Wednesday, February 17, 2010

Perspective.

Checking Joy of Cooking last night for a pancake recipe, pancakes being the traditional Irish dinner the night before Ash Wednesday (traditional because the eggs, butter and sugar had to be consumed before the privations of Lent), I noticed a recipe for Austrian pancakes, Nockerln. The authors note: ‘In Salzburg, when we were last there. . . .’ In the 20 years I’ve owned the book, I doubt I'd ever noticed the recipe, awareness narrowly focussed always on the more familiar. In fact, until recently little about Austria had caught my attention.
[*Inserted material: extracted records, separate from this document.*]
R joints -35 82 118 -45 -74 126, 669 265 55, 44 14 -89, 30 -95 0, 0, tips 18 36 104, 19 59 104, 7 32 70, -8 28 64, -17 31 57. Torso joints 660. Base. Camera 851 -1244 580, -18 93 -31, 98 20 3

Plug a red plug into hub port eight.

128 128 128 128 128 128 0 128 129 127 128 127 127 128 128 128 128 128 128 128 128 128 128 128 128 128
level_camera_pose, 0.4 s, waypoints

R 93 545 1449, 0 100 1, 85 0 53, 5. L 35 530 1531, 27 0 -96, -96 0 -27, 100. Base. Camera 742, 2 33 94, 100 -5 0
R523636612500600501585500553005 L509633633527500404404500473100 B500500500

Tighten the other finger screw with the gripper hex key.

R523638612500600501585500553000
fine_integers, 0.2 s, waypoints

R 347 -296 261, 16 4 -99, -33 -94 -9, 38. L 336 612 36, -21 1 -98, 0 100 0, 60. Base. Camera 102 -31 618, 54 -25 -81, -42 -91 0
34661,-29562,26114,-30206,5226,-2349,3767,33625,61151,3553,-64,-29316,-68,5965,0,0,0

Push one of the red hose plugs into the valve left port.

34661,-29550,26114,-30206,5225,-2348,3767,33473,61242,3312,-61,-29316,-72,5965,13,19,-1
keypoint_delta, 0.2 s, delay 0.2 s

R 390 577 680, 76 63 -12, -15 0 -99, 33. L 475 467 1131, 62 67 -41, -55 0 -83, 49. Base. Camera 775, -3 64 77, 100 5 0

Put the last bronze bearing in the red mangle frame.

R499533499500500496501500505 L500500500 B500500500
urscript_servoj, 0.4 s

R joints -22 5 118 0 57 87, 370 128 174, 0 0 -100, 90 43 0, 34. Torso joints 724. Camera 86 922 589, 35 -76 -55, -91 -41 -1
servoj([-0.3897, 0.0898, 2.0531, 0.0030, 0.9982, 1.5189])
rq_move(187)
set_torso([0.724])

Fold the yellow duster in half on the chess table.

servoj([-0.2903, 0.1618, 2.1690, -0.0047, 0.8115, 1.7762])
As European states go, for myriad reasons, it’s hard to overlook France or Germany, Spain or Italy, but Austria always sat on the edge of my consciousness, tucked away, the Alps perhaps too lofty to scale.

So, weeks ago, when we became aware of the possibility of moving to Austria, I started looking at history books and online maps, refreshing my knowledge of the Habsburgs and the Holy Roman Empire, trying to understand how Austria fit into European history and geography. I realised how little I had ever thought or knew about Central or Eastern Europe. What’s remarkable is how different the map looks with the Atlantic and Ireland repositioned on the far western edge of the page and Turkey and the Middle East framing the eastern edge. Europe suddenly expanded, unreeling on the other side of the Alps, rolling away down the great plains of Hungary, passing mountain ranges and boggy ground I couldn’t have located months ago, rushing headlong toward the vast steppes of Russia and the Black Sea.

This week, in Ireland, though, I’m working through the checklist of things to be organised before the move, mostly involving paperwork and following through with bureaucracies: US tax returns (2009), Irish tax refunds (2008), filing receipts for the reimbursement for medical bills, and more. My husband is receiving, signing, scanning, and resending contracts and other documents. There are emails and phone conversations about shipping, temporary housing as well as renting a place in Salzburg.

There is another checklist, though, an interior one, directing my attention to sensation. The black roof tiles frosted as white as the rime-covered rough grass in the morning’s first light. One rabbit chasing another in the dim early light, dark form after dark form bounding through uneven tangles of wild grass. The tiny bold robin, head cocked, waiting two feet away as I scatter the day’s seed.

My mother-in-law’s dog, Sally, arriving first thing from next door to race through the house, claws clattering, eager to make sure we’re both here, before tearing out the back door and up the field. The sharp shard of yellow light striking the wall by the kitchen as the sun finally mounts the tall hedge to the east. The stab of light through the skylight, cutting a tilted square of brightness on the pale hall wall, warming the chill. The stark bare skeleton of an ash, branches and truck stripped to the bone by crows, rising from the hedge opposite my window, its spear-like upper branches scraping the sky.

These and more go into the album of the mind.